Save money by going green
Saving the planet isn’t the only reason to go green. Using less energy and fewer resources can also help you cut costs. Take a look at these suggestions to help you save.
Upping how eco-friendly a life you lead can be as good for your bank balance as it is for the environment. Here are five ways you may not have thought of to save money by doing the right thing.
Kill the energy vampires
Computers, TVs, phone chargers and even washing machines suck up energy when you’re not using them. According to Energy Australia, standby power is responsible for up to 10% of your energy bill1. Based on average consumption across four states, that’s over $175 a year2. To start saving, just switch off every device at the wall when not in use. If your sockets are in hard-to-reach places, options such as ‘master/slave’ or remote-control power boards and intelligent power point adaptors can make life easier.
Borrow, don’t buy
Depending on your personal style and social diary, you could save hundreds of dollars a year simply by borrowing or renting clothes you’ll only wear once or twice. You’ll also be doing the planet a big favour. The fashion industry produces 20% of global wastewater and 10% of global carbon emissions – more than all international flights and maritime shipping combined3. The online fashion publication Britt’s List features eight Australian online platforms where you can rent or borrow outfits for every occasion4.

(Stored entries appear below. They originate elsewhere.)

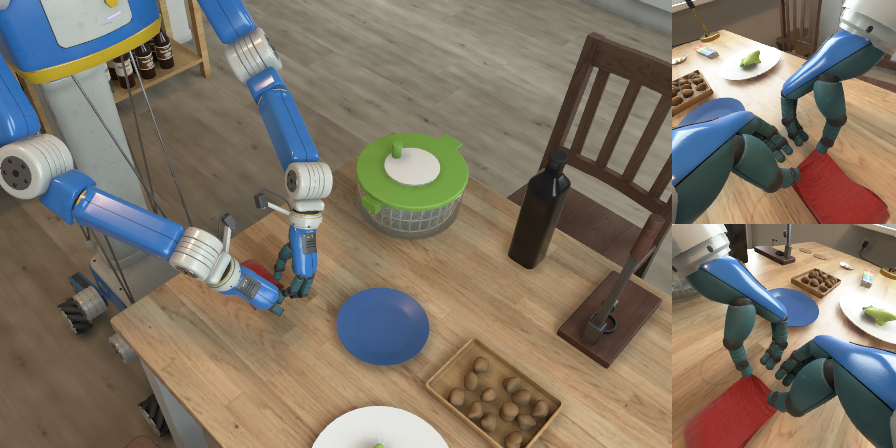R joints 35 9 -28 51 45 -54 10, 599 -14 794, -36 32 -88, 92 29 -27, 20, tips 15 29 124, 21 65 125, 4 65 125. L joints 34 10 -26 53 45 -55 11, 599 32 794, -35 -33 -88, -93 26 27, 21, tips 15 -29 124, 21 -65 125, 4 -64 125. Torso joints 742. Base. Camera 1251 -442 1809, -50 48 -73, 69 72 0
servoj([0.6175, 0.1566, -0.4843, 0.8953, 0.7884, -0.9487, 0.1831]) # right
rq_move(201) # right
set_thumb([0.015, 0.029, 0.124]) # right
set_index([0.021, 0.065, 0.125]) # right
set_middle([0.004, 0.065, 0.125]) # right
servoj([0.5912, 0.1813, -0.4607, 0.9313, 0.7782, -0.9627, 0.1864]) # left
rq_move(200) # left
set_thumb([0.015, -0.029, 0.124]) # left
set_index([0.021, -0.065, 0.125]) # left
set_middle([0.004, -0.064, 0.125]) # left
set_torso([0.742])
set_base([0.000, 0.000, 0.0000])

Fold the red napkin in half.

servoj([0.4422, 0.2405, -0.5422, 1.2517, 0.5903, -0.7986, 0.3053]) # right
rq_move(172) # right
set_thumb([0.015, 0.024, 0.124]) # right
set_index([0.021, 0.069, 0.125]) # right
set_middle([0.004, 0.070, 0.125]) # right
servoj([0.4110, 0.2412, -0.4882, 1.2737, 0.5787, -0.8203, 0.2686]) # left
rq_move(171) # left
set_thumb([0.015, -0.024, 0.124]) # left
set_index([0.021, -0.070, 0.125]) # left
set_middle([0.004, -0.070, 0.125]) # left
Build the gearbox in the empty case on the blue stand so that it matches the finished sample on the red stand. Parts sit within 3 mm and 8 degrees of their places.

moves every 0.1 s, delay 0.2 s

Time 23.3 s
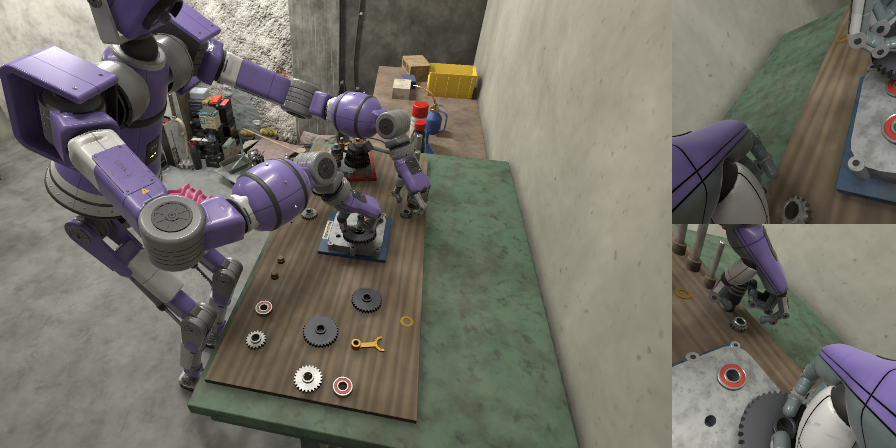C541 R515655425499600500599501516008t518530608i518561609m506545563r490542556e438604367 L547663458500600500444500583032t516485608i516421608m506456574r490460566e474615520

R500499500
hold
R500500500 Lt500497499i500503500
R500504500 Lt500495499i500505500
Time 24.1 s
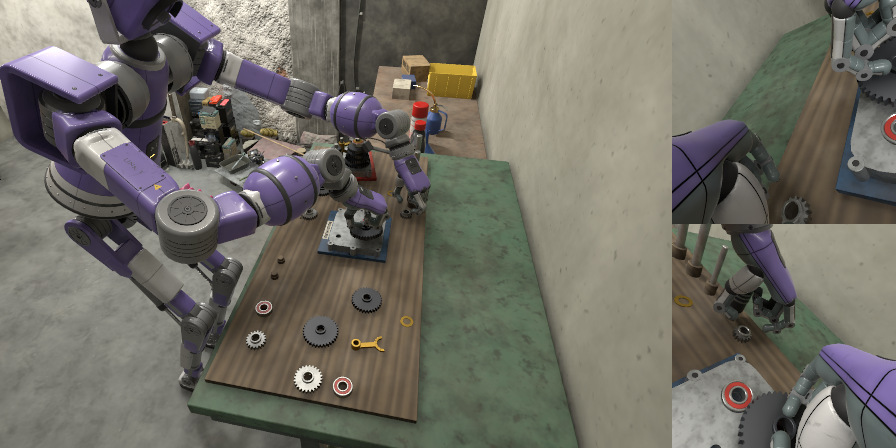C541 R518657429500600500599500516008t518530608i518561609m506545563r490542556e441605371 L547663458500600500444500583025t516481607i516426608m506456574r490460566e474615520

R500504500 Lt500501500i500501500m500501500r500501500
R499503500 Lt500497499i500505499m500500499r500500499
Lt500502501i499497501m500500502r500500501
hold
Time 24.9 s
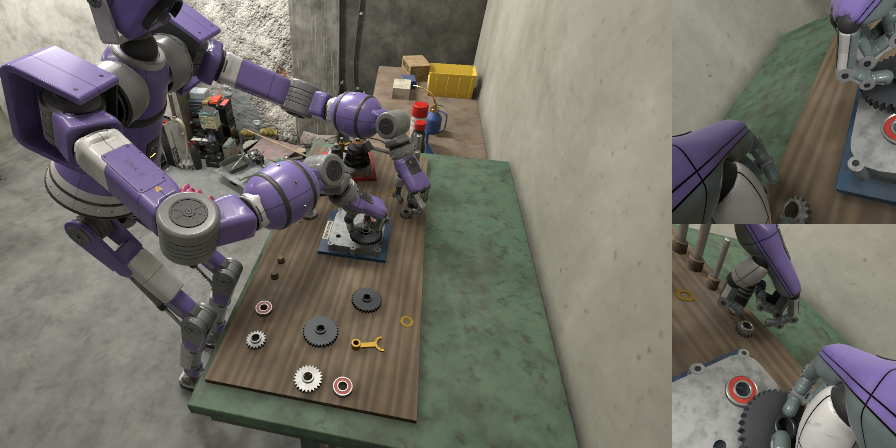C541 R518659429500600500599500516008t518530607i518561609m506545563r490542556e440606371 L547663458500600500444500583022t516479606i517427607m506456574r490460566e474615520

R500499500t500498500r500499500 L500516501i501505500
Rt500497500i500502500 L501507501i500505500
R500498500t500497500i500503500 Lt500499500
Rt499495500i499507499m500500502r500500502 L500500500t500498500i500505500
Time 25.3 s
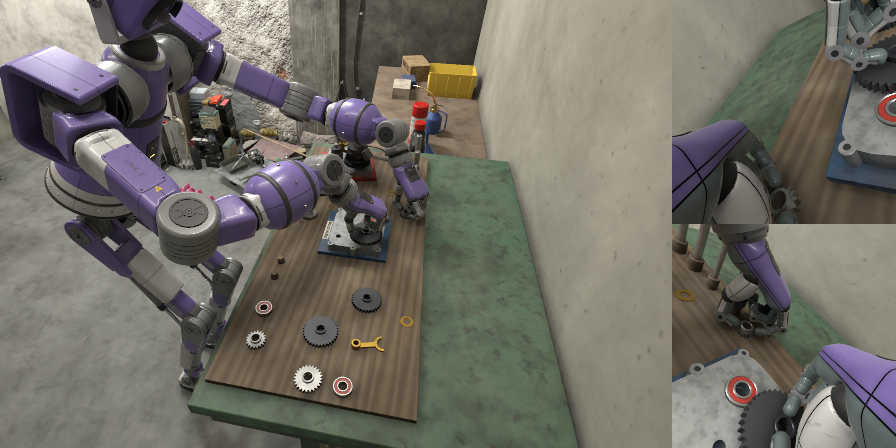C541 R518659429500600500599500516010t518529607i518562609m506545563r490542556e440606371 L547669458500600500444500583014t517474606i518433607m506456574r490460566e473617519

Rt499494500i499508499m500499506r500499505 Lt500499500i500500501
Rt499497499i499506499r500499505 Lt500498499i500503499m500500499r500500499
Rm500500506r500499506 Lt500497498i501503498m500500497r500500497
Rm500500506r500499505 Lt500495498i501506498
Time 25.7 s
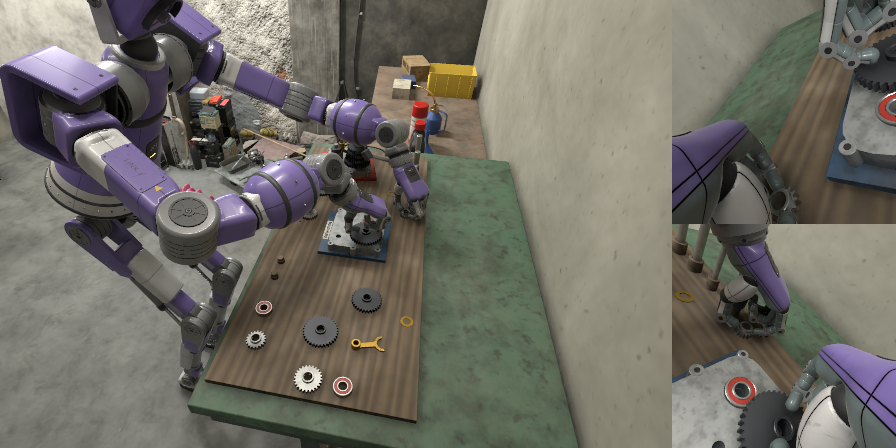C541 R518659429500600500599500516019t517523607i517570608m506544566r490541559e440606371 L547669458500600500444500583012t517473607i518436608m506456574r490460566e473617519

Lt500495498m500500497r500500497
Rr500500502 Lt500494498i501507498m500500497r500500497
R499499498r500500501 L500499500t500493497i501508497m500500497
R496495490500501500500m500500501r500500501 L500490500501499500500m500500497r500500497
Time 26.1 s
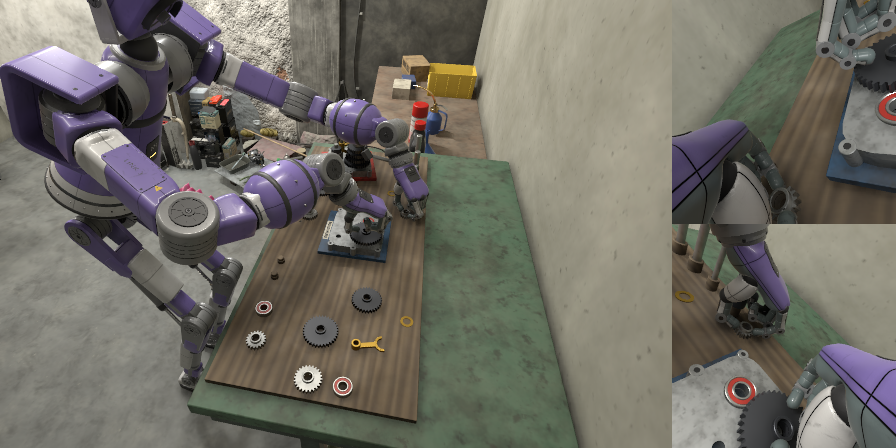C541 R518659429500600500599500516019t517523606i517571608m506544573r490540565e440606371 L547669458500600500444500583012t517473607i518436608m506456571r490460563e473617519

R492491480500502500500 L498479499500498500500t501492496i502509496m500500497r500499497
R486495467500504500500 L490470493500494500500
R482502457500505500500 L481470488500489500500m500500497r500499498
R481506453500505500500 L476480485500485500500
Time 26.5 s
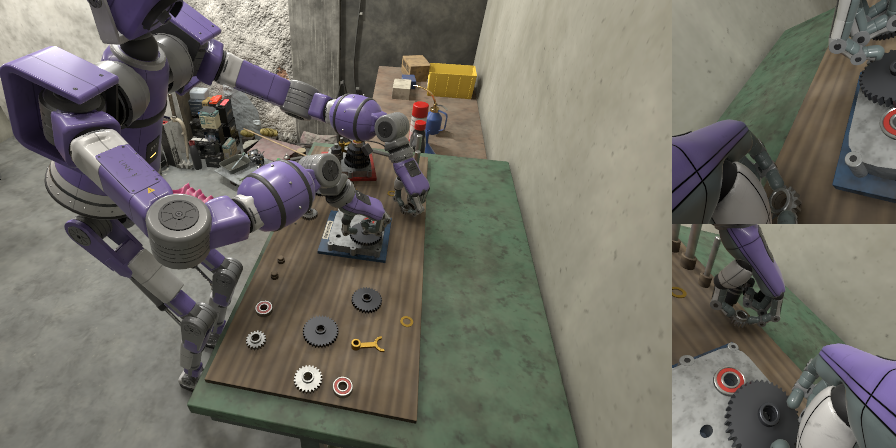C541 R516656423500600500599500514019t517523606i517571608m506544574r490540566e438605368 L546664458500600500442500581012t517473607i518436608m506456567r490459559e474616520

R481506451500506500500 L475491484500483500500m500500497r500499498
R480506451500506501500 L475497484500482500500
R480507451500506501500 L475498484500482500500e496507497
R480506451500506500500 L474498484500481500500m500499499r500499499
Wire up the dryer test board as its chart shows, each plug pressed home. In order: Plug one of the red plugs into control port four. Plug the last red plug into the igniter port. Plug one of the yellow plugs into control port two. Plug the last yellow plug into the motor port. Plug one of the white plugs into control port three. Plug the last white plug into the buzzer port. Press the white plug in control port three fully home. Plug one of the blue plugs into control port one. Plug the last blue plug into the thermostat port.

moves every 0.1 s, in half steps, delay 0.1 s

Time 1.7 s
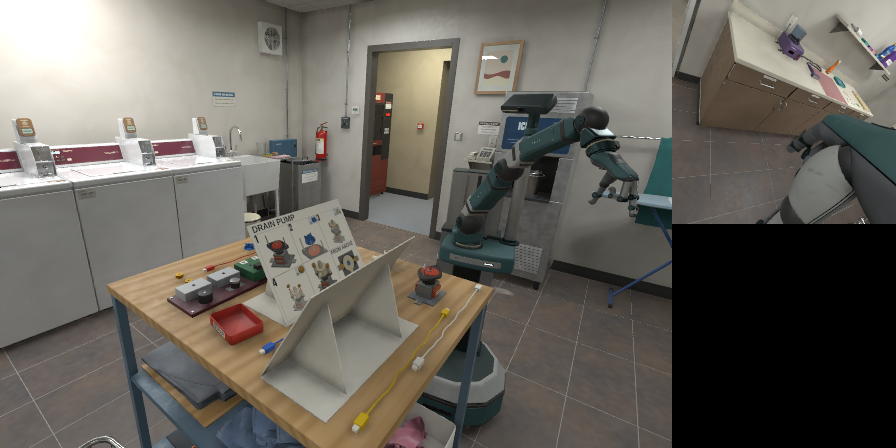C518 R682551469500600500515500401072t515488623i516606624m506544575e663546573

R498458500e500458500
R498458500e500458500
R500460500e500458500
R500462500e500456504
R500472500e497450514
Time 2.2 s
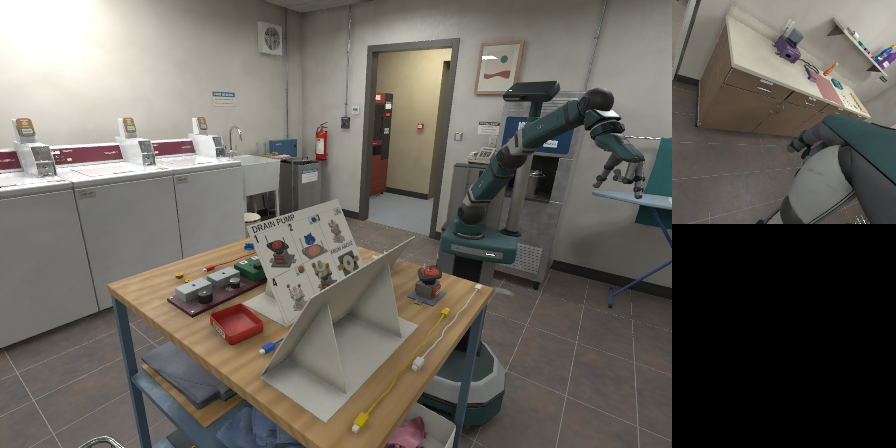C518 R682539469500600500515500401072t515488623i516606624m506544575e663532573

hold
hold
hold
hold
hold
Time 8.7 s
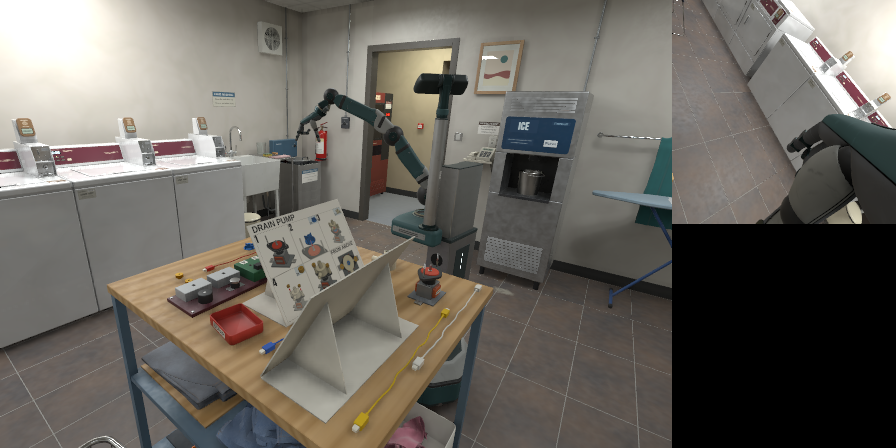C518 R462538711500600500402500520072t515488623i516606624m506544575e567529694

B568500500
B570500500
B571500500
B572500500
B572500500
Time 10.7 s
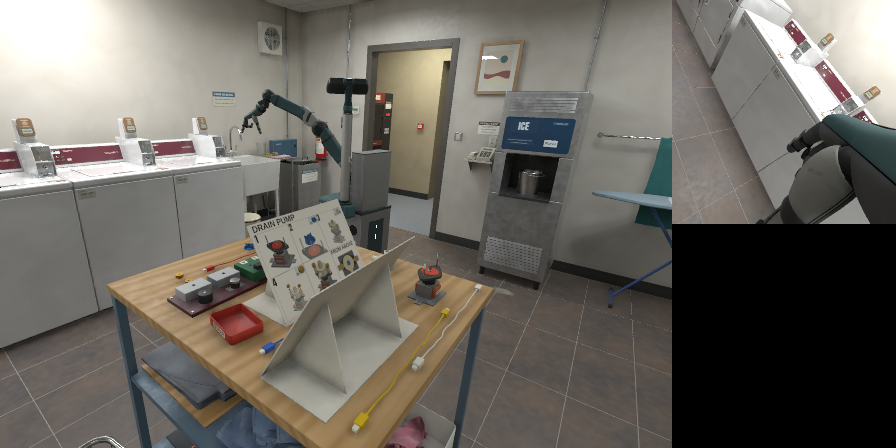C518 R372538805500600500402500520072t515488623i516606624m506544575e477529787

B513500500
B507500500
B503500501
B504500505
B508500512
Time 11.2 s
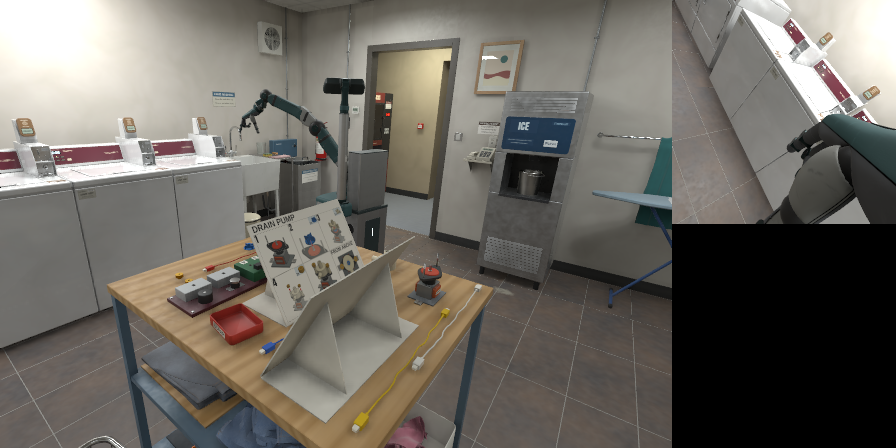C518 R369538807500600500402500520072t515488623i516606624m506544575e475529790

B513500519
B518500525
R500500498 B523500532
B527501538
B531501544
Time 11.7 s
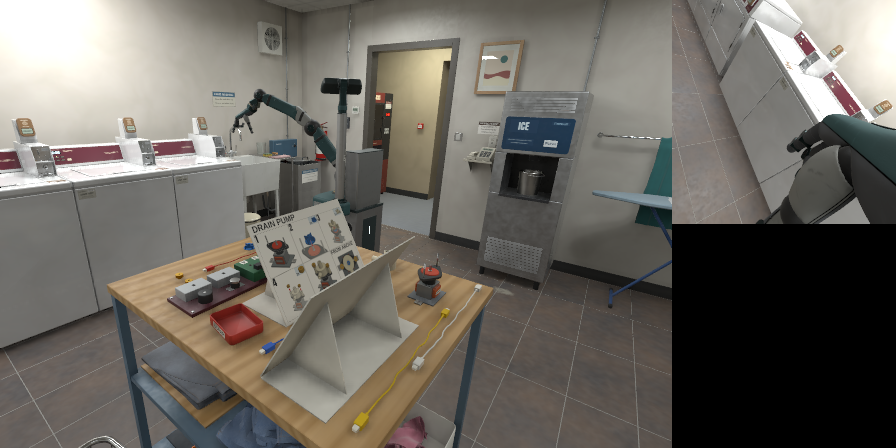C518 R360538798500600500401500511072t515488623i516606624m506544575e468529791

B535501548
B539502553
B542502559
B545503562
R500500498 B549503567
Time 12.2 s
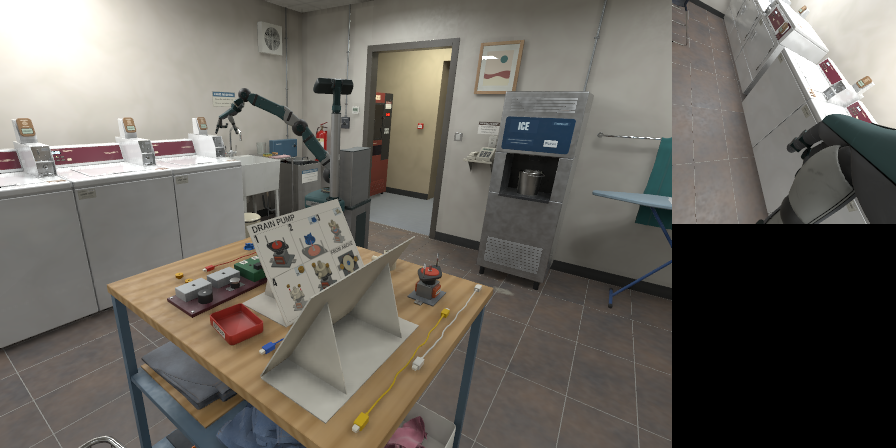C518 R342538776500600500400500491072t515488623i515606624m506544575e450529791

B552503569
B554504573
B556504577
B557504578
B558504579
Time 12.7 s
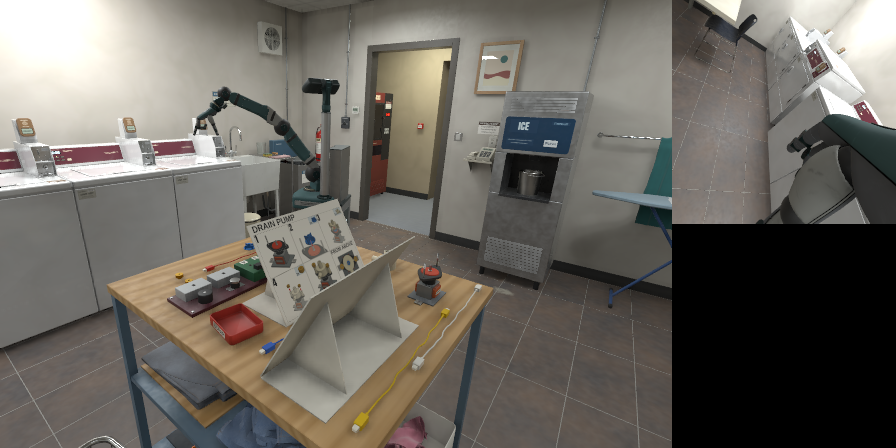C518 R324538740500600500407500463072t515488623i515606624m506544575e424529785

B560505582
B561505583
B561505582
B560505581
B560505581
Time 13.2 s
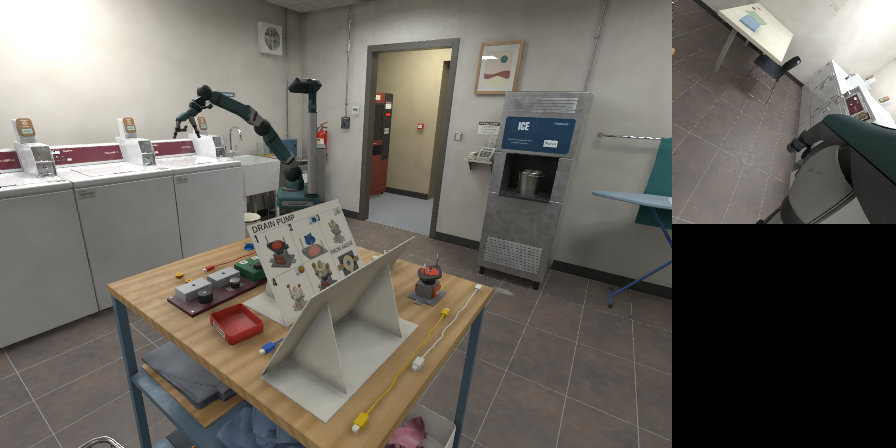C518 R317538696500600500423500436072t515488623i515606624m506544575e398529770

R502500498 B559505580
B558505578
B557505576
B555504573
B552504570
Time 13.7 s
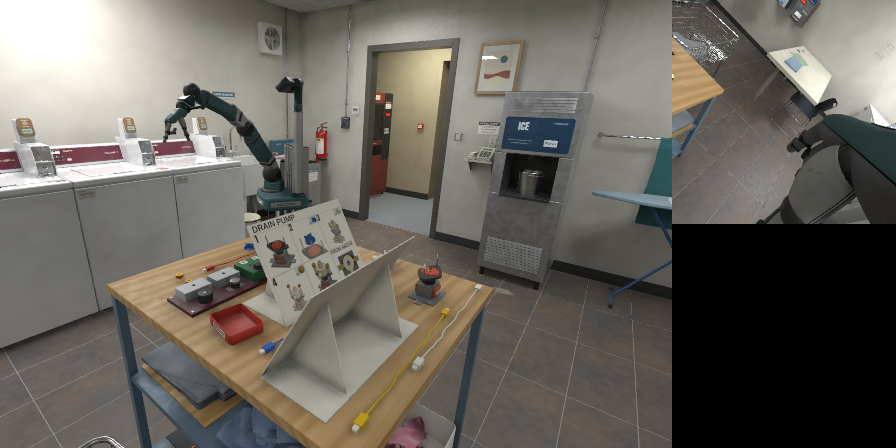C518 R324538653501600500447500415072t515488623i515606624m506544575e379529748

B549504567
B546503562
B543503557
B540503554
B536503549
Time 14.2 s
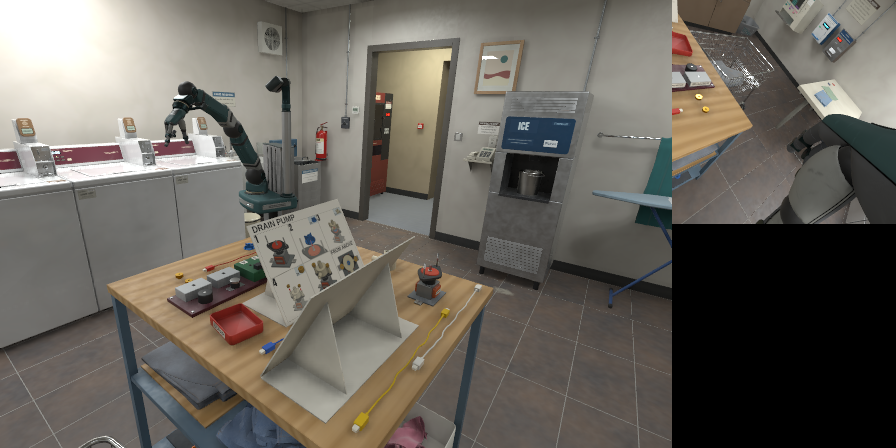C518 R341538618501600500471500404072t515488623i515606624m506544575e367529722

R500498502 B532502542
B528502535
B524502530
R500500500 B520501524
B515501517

Have a ‘light bulb’ moment
Lighting accounts for 10% of the average household electricity budget5, so it’s worth cutting down wherever you can. LED light bulbs, for example, use about 75% less energy than traditional halogen bulbs and last five to 10 times longer. Replace 10 halogen bulbs with LEDs and you could cut your electricity bill by up to $65 a year – even more if you commit to turning them off every time you leave a room.
Say bye to bottled water
Drink eight glasses of tap water a day and you’ll spend less than $1.50 a year. The same quantity of bottled water could cost a staggering $2,600, depending on the brand6. We also recycle just 36% of the plastic bottles water comes in, so about 373 million go to landfill each year7 – could there be a better reason to turn on the tap? Keep a reusable cup like a KeepCup handy and you’ll reduce the environmental impact of your drinks even further. And, as more cafes follow the lead of Brindabella in Canberra by charging a levy for disposable cups8, you could save more money, too.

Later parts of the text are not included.